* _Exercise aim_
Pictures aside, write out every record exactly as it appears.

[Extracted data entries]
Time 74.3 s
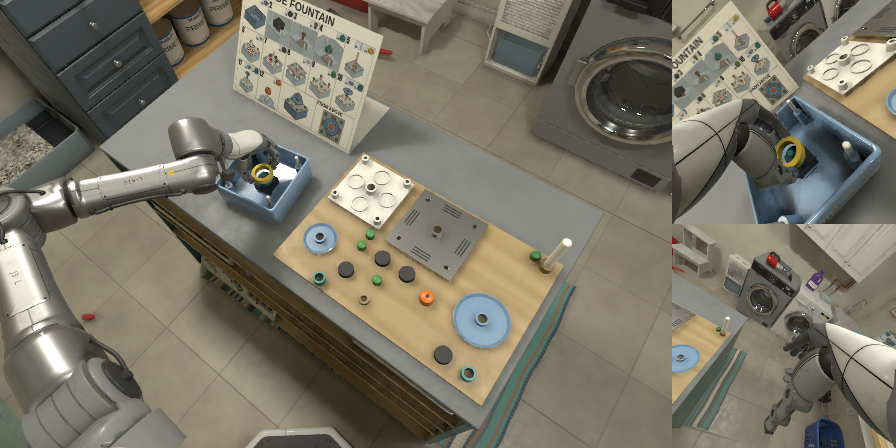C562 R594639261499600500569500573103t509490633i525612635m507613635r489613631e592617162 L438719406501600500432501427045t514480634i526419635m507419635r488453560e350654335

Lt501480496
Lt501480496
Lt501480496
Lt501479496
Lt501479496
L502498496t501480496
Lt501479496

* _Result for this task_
Time 74.3 s
C562 R594639261499600500569500573103t509490633i525612635m507613635r489613631e592617162 L438719406501600500432501427045t514480634i526419635m507419635r488453560e350654335

Lt501480496
Lt501480496
Lt501480496
Lt501479496
Lt501479496
L502498496t501480496
Lt501479496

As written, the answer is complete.